The topic of oil seems to be everywhere in the culinary world right now. Some people are claiming oil (especially coconut oil) is a superfood and should be consumed everyday while others are adamant that it is evil and you should avoid it at all costs. Confusing, I know!
Let me start by saying that I am not a Doctor or a nutritionist, this post is about my personal views with some facts thrown in for good measure. I am not a purist on this topic, I don't have strong feelings on either side of the argument. Everyone can and should make up their own minds about what works best for you, I am simply trying to help make some sense out of this confusing topic.

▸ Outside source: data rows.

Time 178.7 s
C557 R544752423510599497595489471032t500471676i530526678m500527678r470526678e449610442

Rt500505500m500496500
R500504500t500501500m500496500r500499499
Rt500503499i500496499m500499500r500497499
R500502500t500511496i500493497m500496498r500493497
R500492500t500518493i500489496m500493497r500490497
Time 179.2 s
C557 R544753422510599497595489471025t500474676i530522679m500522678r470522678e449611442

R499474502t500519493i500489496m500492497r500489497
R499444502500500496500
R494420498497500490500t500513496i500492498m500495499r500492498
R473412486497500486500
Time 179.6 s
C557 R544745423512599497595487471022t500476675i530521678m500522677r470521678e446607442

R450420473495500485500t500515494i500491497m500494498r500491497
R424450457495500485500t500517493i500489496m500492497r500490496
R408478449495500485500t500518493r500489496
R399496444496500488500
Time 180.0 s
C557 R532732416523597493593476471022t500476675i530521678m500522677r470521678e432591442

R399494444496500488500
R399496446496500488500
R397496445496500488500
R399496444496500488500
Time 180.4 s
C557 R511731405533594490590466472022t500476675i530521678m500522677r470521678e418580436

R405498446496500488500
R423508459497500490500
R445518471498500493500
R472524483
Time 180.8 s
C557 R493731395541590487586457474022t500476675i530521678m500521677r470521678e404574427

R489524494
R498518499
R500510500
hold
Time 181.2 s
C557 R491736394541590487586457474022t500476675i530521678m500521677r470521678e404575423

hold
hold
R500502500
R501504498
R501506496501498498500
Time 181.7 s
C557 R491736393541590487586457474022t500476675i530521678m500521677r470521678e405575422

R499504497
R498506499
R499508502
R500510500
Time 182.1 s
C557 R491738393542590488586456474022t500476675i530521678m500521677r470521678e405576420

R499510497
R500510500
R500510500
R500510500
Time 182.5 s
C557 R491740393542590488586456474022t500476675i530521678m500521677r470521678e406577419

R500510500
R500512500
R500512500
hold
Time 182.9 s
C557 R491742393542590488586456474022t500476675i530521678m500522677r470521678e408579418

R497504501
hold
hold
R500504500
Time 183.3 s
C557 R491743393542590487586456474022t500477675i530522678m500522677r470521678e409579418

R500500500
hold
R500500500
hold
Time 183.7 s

So, with all that out of the way, here I go. I think we all agree that a healthy diet is filled mostly with whole foods and the least amount of processed food as possible? And that the closer your food resembles how it is found in nature the more nutritious it is? Yes, great! Then taking this idea a little deeper----white flour isn't as healthy as the whole grain it came from. And, olive oil is not as healthy as the olive it came from. Make sense? Once a food has been processed it has lost some of its nutrition.
Cooking oil is not found in nature, it is processed from whole foods. Yes, it's true that some oils are better for you than others, BUT, just because something is better, doesn't make it good.
Example: Take an Oreo, it's vegan (I think accidentally vegan, but still) I believe that the Oreo
is better for me than one of the other million cookies on the grocery store shelf that have lard
or dairy in them, but that doesn't magically make it a health food.
All oil's are highly processed, incredibly high in fat and calories, AND they are lacking almost all nutrition. I don't believe that makes it evil but it certainly doesn't land it on my 'healthy' list either. It takes 24 olives to make 1 tablespoon of olive oil. 1 tablespoon of oil doesn't go very far and I don't think anyone would say that it would fill them up---BUT the 24 olives might?
I think comparing olive oil to white sugar might help here. We know that 24 olives are used to make 1T of olive oil, which is pure fat. It takes 3ft of sugar cane to make 1teaspoon of sugar, which is pure carbohydrate. Both final products are extremely calorie dense and nutrient deficient.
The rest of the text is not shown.